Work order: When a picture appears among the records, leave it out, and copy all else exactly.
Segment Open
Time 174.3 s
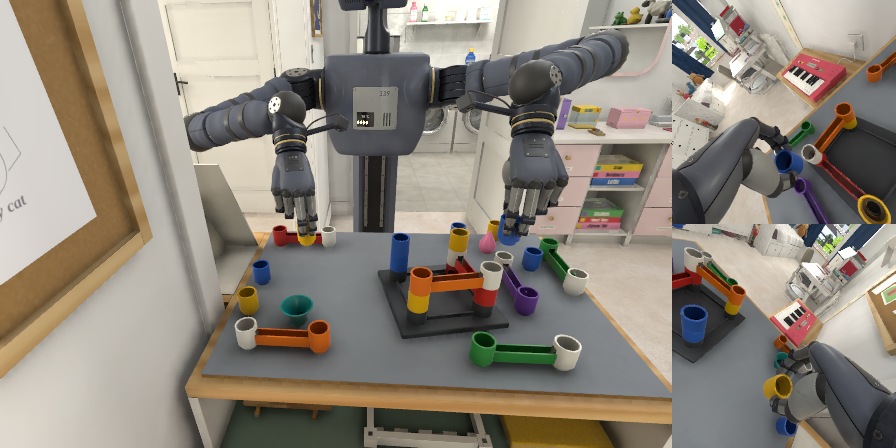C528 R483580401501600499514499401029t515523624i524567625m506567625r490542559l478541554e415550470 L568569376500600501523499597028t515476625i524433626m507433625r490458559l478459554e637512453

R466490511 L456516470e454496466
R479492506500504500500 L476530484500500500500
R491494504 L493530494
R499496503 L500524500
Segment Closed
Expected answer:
Time 174.3 s
C528 R483580401501600499514499401029t515523624i524567625m506567625r490542559l478541554e415550470 L568569376500600501523499597028t515476625i524433626m507433625r490458559l478459554e637512453

R466490511 L456516470e454496466
R479492506500504500500 L476530484500500500500
R491494504 L493530494
R499496503 L500524500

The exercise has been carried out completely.